At January 22, 2009 at 8:29 AM , Blogger Junk Bonds said...

Yesterday's rally not withstanding, I would tend to agree with your assessment. I too was looking for a rally in Q1 of 2009 but now I think there is a higher chance of retesting the lows. But given my recent record of predictions, this may be a contrary indicator. :)
In terms of sectors, infrastructure looks to be the safe bet. Perhaps we should switch into CAT? I also like tech infrastructure, since Obama is the first "technology" president. Every time he mentions building "bridges and roads", he always includes extending the internet and wi-fi buildout. I think companies like BRCM, QCOM and even IBM will benefit from some gov't spending.

 
At January 23, 2009 at 9:07 PM , Blogger Des said...

Yes maybe CAT is more diversified in terms of less reliance on Agriculture, although I still like the agriculture theme. People still got to eat. I read in Potash's earnings report that it's still worthwhile for farmers to use fertilizer because for one dollar of investment in NPK, you get $3 in Ag profit!
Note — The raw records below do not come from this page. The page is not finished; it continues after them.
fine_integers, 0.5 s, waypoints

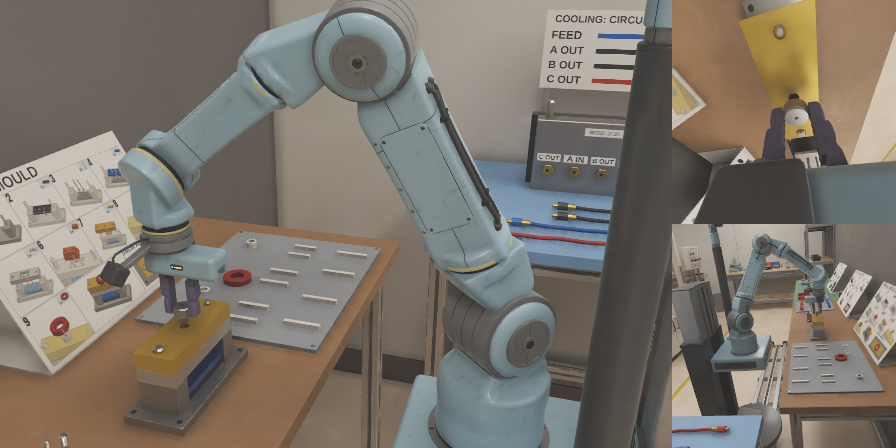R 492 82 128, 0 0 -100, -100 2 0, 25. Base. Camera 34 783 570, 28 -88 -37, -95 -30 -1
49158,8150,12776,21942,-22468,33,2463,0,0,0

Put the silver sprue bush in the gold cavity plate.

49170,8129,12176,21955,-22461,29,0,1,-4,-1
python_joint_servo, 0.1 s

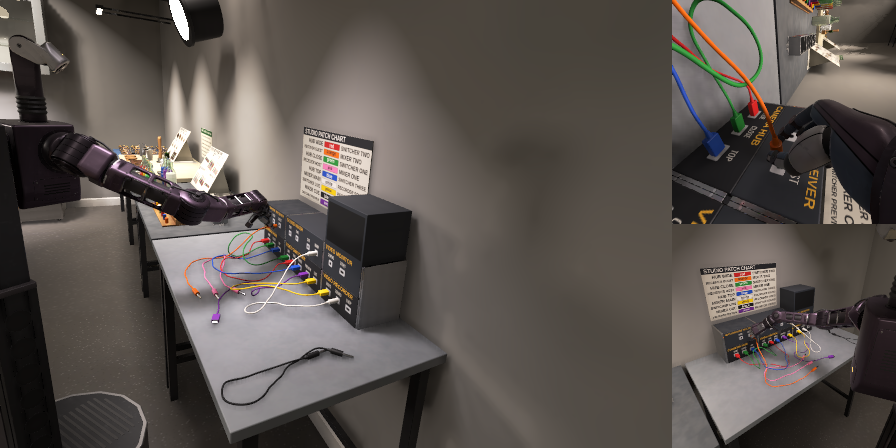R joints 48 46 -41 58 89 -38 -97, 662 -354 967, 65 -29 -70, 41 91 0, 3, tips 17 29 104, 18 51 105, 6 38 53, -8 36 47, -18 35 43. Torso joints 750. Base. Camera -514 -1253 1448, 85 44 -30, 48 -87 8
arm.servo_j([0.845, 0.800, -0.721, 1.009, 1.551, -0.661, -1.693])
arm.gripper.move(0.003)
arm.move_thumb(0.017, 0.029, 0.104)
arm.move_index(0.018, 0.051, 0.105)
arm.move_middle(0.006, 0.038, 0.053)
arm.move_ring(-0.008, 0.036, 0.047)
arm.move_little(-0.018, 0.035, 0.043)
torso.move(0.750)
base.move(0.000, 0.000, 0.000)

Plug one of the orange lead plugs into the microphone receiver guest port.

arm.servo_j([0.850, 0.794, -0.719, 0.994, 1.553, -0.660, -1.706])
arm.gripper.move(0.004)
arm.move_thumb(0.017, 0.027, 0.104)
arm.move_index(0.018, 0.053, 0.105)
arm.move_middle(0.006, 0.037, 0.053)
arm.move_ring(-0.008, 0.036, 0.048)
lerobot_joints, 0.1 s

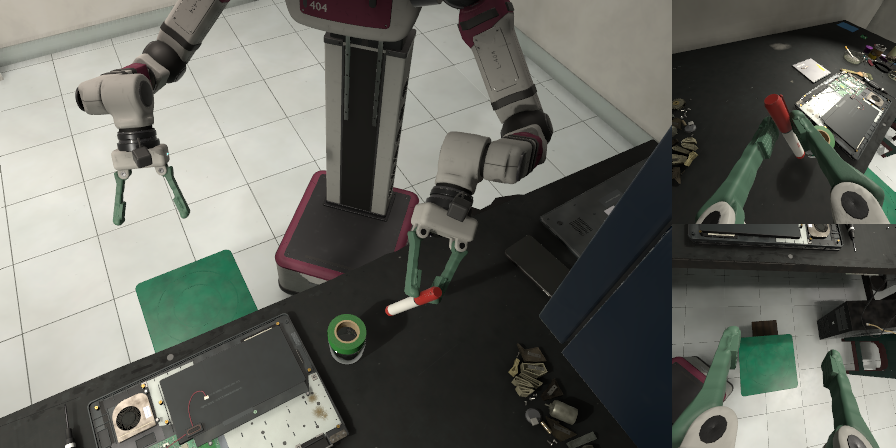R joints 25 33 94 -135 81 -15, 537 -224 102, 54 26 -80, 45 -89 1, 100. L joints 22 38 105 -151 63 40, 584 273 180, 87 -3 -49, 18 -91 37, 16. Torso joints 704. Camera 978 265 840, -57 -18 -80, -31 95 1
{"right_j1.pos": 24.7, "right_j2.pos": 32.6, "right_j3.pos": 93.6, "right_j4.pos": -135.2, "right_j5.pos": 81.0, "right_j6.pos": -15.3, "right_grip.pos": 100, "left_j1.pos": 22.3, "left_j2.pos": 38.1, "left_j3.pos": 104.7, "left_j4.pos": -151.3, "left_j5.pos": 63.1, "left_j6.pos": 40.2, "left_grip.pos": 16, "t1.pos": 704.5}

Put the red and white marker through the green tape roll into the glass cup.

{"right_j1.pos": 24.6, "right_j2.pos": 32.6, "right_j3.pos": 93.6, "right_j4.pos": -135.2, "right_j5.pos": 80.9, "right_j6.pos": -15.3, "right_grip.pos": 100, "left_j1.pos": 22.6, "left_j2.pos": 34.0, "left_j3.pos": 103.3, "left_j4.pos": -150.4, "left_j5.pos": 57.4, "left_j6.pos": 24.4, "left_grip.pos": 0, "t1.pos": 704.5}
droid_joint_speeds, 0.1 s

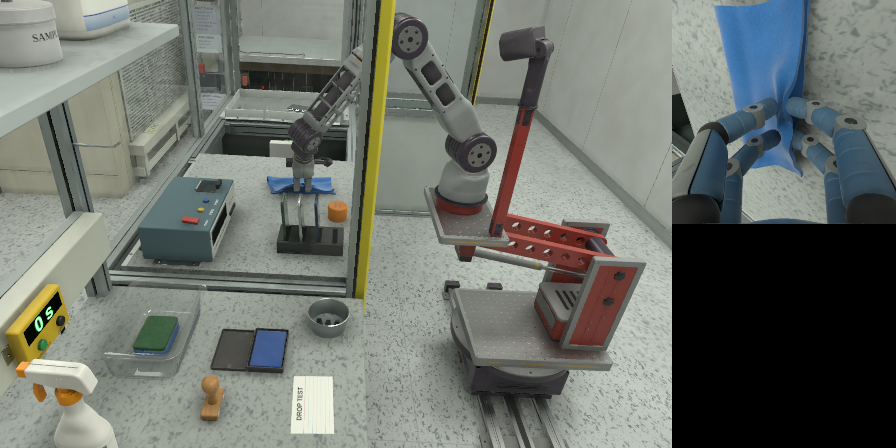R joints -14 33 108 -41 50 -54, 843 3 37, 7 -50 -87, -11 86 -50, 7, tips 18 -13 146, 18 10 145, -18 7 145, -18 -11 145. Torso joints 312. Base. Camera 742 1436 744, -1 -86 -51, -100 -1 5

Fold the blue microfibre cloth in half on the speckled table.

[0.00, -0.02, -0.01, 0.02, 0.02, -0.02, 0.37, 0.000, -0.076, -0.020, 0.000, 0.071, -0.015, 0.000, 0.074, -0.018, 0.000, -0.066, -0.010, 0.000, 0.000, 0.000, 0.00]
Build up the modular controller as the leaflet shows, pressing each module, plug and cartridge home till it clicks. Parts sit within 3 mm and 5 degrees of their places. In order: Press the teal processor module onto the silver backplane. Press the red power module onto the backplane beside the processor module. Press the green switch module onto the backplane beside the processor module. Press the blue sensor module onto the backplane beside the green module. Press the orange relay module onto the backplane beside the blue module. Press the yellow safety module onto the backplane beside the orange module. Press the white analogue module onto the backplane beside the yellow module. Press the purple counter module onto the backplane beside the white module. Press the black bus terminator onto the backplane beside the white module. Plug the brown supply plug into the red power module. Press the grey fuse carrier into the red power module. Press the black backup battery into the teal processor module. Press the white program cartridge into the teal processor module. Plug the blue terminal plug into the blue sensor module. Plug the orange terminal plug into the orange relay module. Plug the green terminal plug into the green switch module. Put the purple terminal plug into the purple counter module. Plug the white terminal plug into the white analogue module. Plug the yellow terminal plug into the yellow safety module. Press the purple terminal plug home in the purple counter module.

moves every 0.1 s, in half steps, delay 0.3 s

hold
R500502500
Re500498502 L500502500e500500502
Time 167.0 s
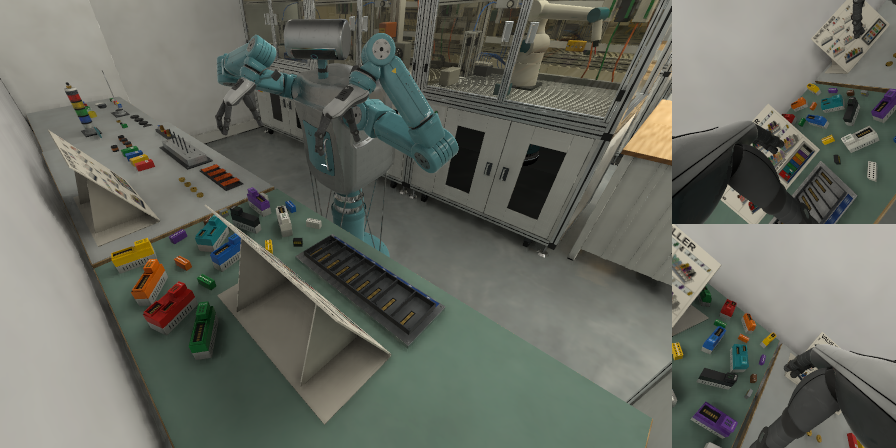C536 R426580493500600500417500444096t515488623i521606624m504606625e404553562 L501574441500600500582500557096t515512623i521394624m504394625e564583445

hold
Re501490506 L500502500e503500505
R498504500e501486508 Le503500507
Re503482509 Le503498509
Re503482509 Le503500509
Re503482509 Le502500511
Maybe Fulton Associates should go into farming!

I haven't noticed Obama's talk about tech. infrastructure but indeed this would make BRCM interesting.

One criticism I've heard about these stimulus packages is that they're using such large numbers that there aren't enough decent projects around to soak up the funds and excess labour. Oh well, Keynesianism never required much thought. Building bridges to nowhere is exactly what Japan did in its lost decades!